Resultantly, all additions are deleted. The additional grounds are
allowed. ”

7.6 In light of the finding recorded in the aforesaid Para and respectfully
following the order of the Coordinate bench, we are of the considered view that
the approval granted u/s 153D of the Act suffers from various infirmities and
same is not in accordance with the letter and spirit of the law and is liable to
be quashed.

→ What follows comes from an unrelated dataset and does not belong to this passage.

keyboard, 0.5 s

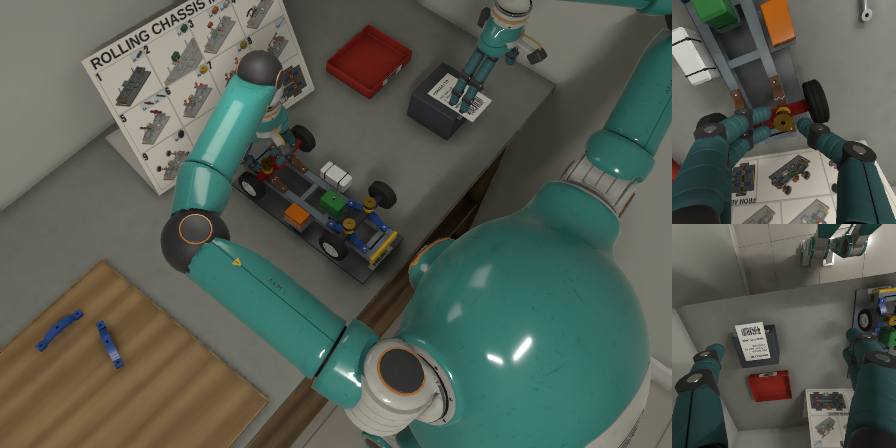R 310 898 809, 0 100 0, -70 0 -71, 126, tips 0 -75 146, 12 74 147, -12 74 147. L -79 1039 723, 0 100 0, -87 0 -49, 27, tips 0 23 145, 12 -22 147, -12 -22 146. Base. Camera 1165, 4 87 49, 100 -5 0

As we have negated the approval u/s 153D, the assessment
order passed u/s 153A r.w.s 143(3) of the act stands vitiated for want of
approval u/s 153D of the Income Tax Act, 1961 and is hereby quashed.
Accordingly, the additional grounds are allowed.

7.7 As we have quashed the impugned assessment order for want of
proper approval, other grounds raised by the assessee become academic in
nature and do not require any adjudication.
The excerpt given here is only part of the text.